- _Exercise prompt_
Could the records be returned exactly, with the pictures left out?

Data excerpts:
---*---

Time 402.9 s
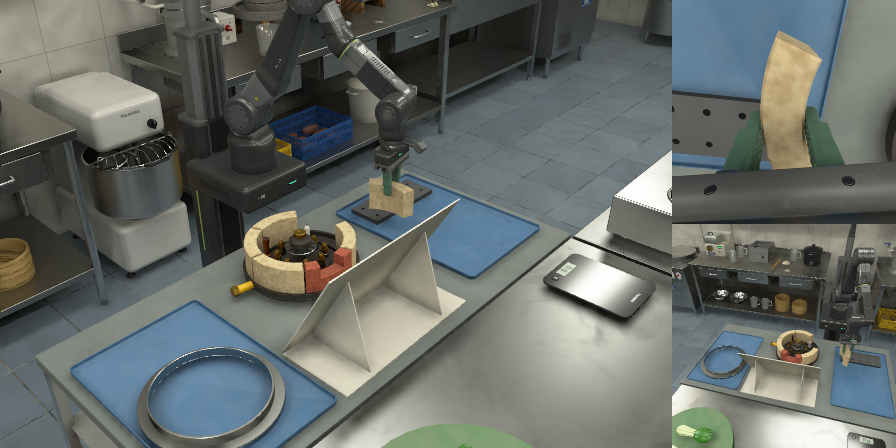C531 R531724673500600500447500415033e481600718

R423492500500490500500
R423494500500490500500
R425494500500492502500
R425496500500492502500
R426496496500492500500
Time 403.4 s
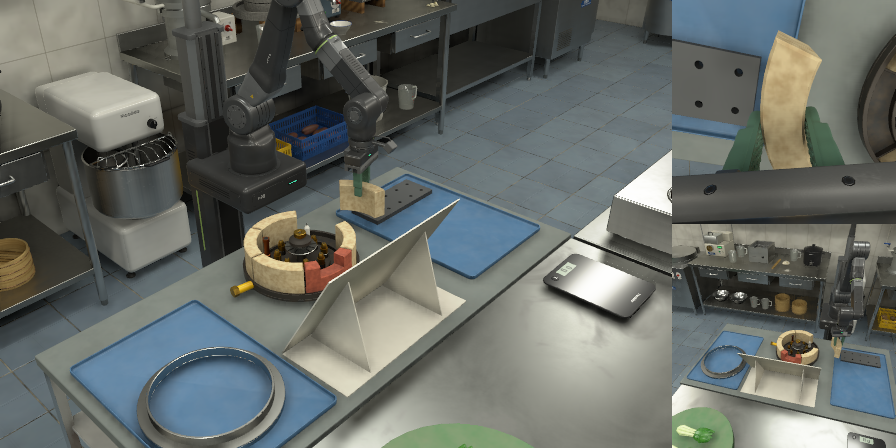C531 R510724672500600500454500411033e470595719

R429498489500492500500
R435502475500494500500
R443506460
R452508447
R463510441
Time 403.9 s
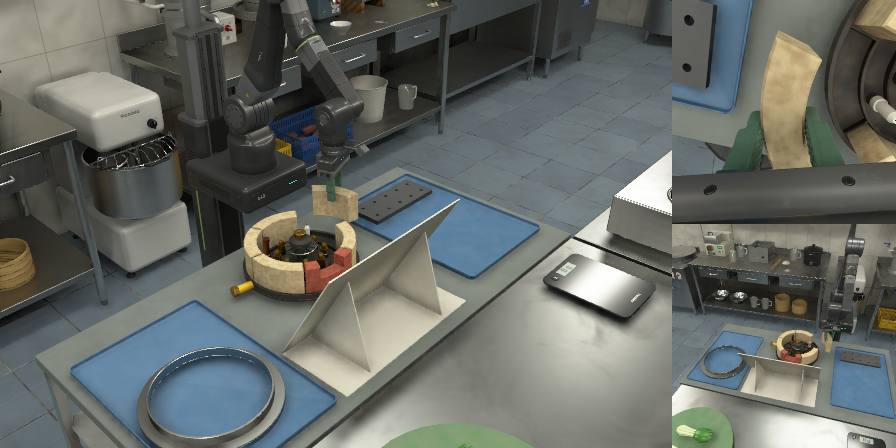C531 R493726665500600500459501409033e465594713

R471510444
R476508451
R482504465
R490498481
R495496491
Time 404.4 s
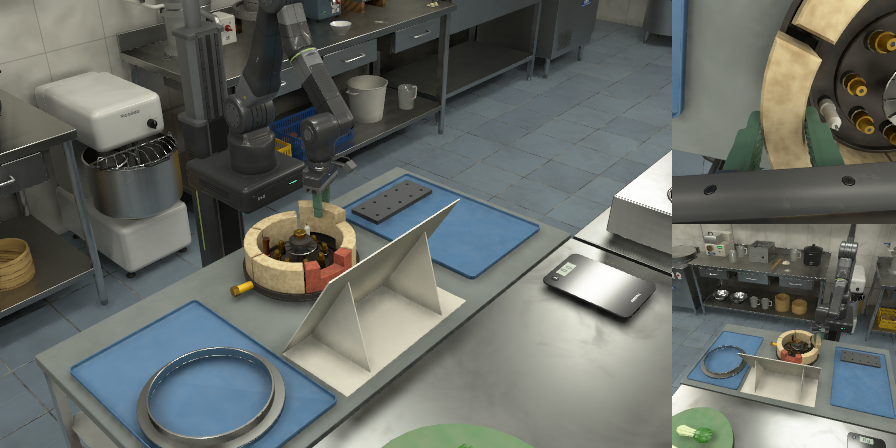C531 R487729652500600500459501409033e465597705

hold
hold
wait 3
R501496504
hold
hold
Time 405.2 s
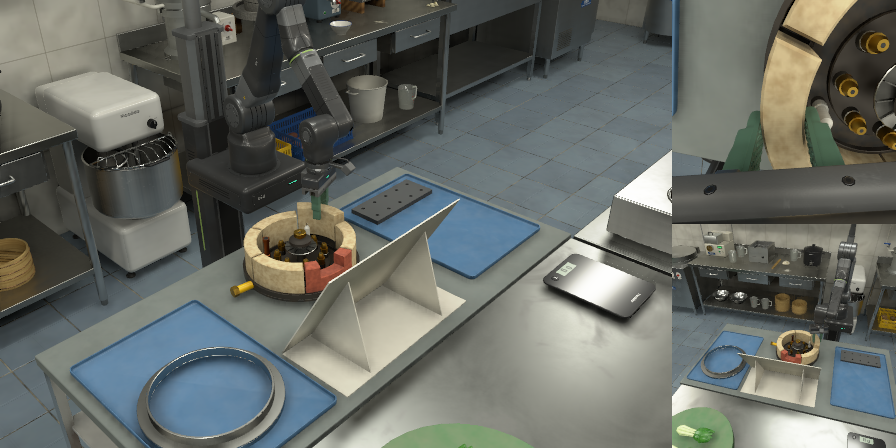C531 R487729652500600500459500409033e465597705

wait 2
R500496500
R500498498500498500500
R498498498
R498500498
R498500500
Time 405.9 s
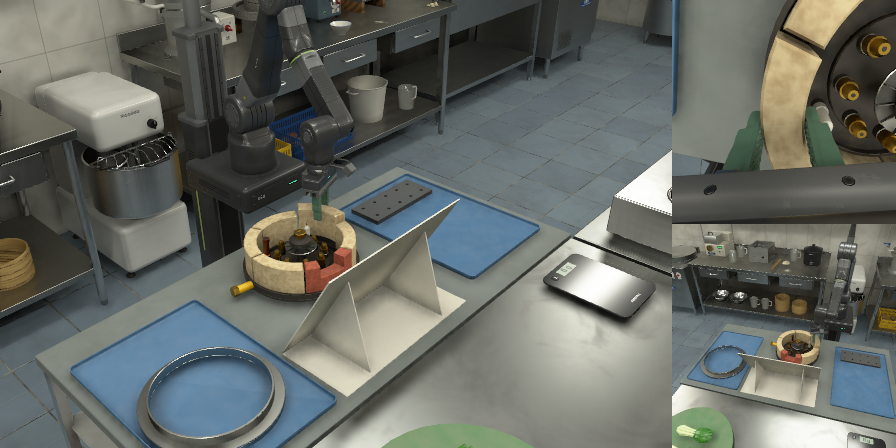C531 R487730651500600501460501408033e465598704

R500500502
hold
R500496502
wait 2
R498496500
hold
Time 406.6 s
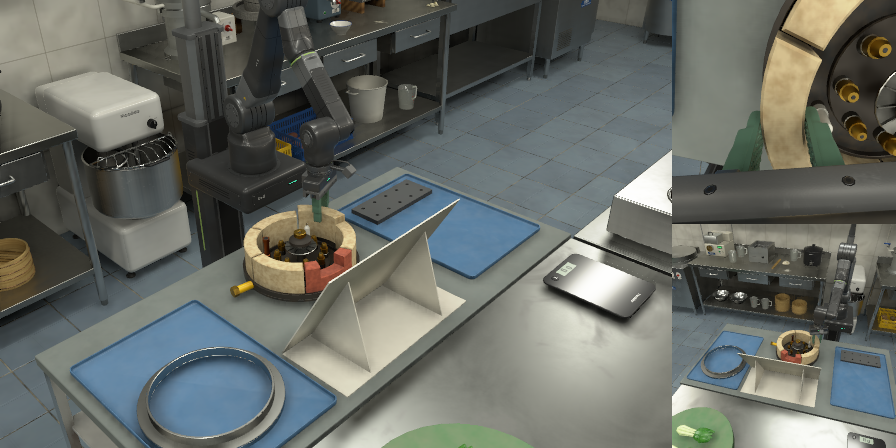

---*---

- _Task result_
Time 402.9 s
C531 R531724673500600500447500415033e481600718

R423492500500490500500
R423494500500490500500
R425494500500492502500
R425496500500492502500
R426496496500492500500
Time 403.4 s
C531 R510724672500600500454500411033e470595719

R429498489500492500500
R435502475500494500500
R443506460
R452508447
R463510441
Time 403.9 s
C531 R493726665500600500459501409033e465594713

R471510444
R476508451
R482504465
R490498481
R495496491
Time 404.4 s
C531 R487729652500600500459501409033e465597705

hold
hold
wait 3
R501496504
hold
hold
Time 405.2 s
C531 R487729652500600500459500409033e465597705

wait 2
R500496500
R500498498500498500500
R498498498
R498500498
R498500500
Time 405.9 s
C531 R487730651500600501460501408033e465598704

R500500502
hold
R500496502
wait 2
R498496500
hold
Time 406.6 s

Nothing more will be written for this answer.